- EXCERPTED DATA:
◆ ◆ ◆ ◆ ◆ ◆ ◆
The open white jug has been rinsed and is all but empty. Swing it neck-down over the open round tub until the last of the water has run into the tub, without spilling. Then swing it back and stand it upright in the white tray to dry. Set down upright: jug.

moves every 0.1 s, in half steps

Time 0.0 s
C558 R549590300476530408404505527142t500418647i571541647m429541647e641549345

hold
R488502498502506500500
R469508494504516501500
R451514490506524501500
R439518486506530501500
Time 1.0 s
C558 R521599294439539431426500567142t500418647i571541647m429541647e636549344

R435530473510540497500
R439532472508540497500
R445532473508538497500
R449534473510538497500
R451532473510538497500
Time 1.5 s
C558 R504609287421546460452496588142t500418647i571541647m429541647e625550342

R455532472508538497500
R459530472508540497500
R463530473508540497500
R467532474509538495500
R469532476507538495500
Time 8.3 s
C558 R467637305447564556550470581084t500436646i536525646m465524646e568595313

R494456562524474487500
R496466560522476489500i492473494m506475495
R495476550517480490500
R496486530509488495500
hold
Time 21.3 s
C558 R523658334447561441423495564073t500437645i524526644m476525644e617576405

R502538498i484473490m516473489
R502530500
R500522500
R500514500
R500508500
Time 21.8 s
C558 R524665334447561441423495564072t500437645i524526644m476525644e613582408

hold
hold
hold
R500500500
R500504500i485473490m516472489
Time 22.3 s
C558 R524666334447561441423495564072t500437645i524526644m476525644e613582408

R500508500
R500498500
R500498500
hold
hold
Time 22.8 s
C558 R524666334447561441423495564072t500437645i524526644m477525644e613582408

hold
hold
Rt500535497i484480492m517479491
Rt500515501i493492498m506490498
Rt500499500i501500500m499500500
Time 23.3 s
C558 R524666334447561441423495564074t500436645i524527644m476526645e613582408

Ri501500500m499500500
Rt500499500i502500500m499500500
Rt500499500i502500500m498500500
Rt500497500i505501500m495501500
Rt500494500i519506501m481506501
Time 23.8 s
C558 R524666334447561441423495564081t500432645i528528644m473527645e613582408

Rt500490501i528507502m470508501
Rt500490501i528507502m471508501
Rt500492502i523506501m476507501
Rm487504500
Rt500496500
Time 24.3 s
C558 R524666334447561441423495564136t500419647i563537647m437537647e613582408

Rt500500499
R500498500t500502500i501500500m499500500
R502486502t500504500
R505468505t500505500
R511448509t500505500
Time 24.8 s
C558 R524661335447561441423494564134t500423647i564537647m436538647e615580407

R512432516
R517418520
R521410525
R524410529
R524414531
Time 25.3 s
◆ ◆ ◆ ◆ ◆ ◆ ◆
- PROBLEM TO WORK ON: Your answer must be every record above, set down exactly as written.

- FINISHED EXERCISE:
The open white jug has been rinsed and is all but empty. Swing it neck-down over the open round tub until the last of the water has run into the tub, without spilling. Then swing it back and stand it upright in the white tray to dry. Set down upright: jug.

moves every 0.1 s, in half steps

Time 0.0 s
C558 R549590300476530408404505527142t500418647i571541647m429541647e641549345

hold
R488502498502506500500
R469508494504516501500
R451514490506524501500
R439518486506530501500
Time 1.0 s
C558 R521599294439539431426500567142t500418647i571541647m429541647e636549344

R435530473510540497500
R439532472508540497500
R445532473508538497500
R449534473510538497500
R451532473510538497500
Time 1.5 s
C558 R504609287421546460452496588142t500418647i571541647m429541647e625550342

R455532472508538497500
R459530472508540497500
R463530473508540497500
R467532474509538495500
R469532476507538495500
Time 8.3 s
C558 R467637305447564556550470581084t500436646i536525646m465524646e568595313

R494456562524474487500
R496466560522476489500i492473494m506475495
R495476550517480490500
R496486530509488495500
hold
Time 21.3 s
C558 R523658334447561441423495564073t500437645i524526644m476525644e617576405

R502538498i484473490m516473489
R502530500
R500522500
R500514500
R500508500
Time 21.8 s
C558 R524665334447561441423495564072t500437645i524526644m476525644e613582408

hold
hold
hold
R500500500
R500504500i485473490m516472489
Time 22.3 s
C558 R524666334447561441423495564072t500437645i524526644m476525644e613582408

R500508500
R500498500
R500498500
hold
hold
Time 22.8 s
C558 R524666334447561441423495564072t500437645i524526644m477525644e613582408

hold
hold
Rt500535497i484480492m517479491
Rt500515501i493492498m506490498
Rt500499500i501500500m499500500
Time 23.3 s
C558 R524666334447561441423495564074t500436645i524527644m476526645e613582408

Ri501500500m499500500
Rt500499500i502500500m499500500
Rt500499500i502500500m498500500
Rt500497500i505501500m495501500
Rt500494500i519506501m481506501
Time 23.8 s
C558 R524666334447561441423495564081t500432645i528528644m473527645e613582408

Rt500490501i528507502m470508501
Rt500490501i528507502m471508501
Rt500492502i523506501m476507501
Rm487504500
Rt500496500
Time 24.3 s
C558 R524666334447561441423495564136t500419647i563537647m437537647e613582408

Rt500500499
R500498500t500502500i501500500m499500500
R502486502t500504500
R505468505t500505500
R511448509t500505500
Time 24.8 s
C558 R524661335447561441423494564134t500423647i564537647m436538647e615580407

R512432516
R517418520
R521410525
R524410529
R524414531
Time 25.3 s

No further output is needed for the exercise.